For ‘real’ use on the web, a web server is required. If you have a website, whoever ‘hosts’ your website – your Internet Service Provider, or ISP – will be supplying the web-server as well. That evening, rather than going ‘on line’ to the World Wide Web (WWW), Steve had brought a web-server with him.
This was a copy of Apache 2, which is one of the more ‘established’ servers. Originating in the early 1990s, by 2009 the web-based encyclopedia Wikipedia says that Apache is responsible for 100 million sites. The Club’s website runs on Apache, on Purley Hosting’s servers. That evening Steve had it running on his laptop, by pointing NetSurf to the laptop’s IP (Internet Protocol) address.
Uploads via FTP
Steve then answered the question ‘How do we get the text file on to the server?’ Most ISP’s still use FTP (File Transfer Protocol) to upload to sites and on RISC OS, the favourite tool has been for some time Colin Granville’s FTPc, which is a graphical client that uses the familiar RISC OS filer windows to show files and folders. He then started up FTPc on the RISC OS machine, set in the details for the laptop and logged in with the password.
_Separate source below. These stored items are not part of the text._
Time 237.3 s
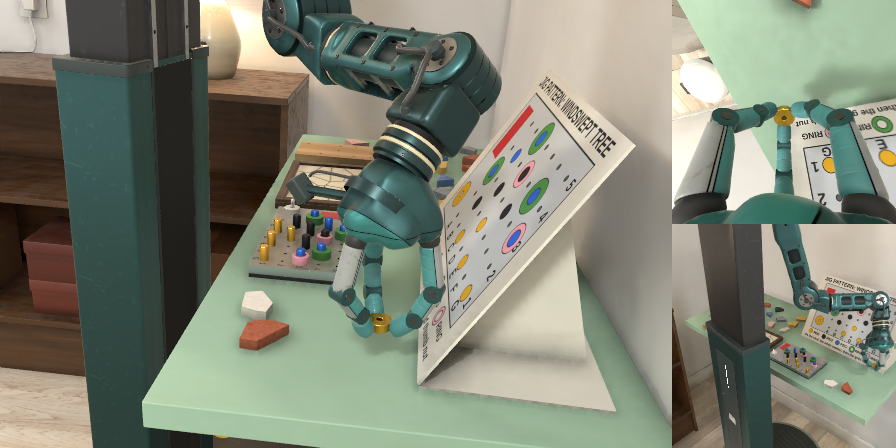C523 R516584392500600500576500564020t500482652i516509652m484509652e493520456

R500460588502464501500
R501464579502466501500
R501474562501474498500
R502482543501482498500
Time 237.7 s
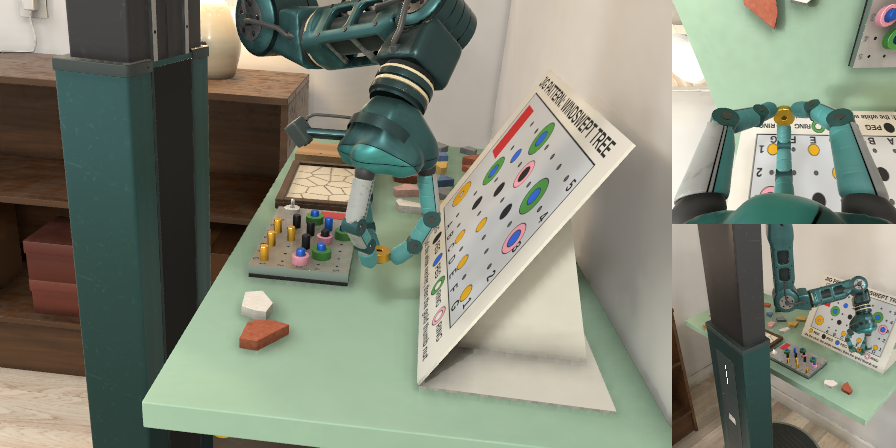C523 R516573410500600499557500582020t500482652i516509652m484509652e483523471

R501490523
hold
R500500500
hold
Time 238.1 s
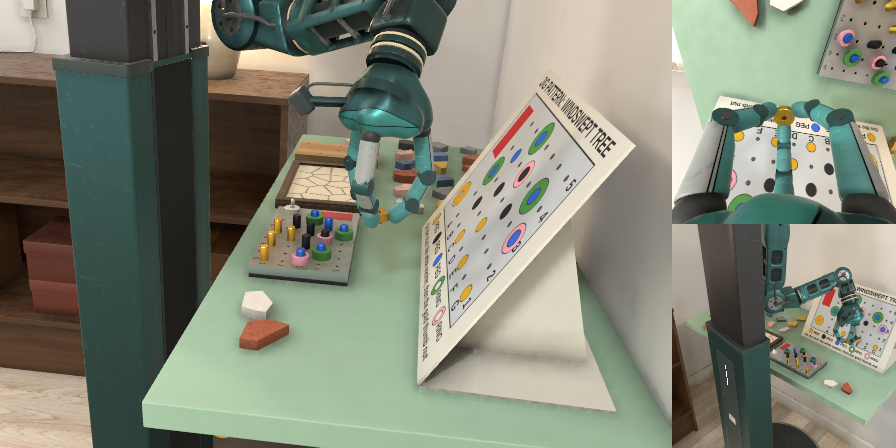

He had problems here with firewalls between the two systems and gave us a tip to switch from active to passive mode to get through the problem. The list of files that were stored on the server came up on the screen. He said it was important to get the file extensions correct. Our example ‘TextFile’ (see above) had to have a file extension of ‘.txt’ to be handled properly by the server. This text file was then displayed by NetSurf, but was not very illustrative of typical web files.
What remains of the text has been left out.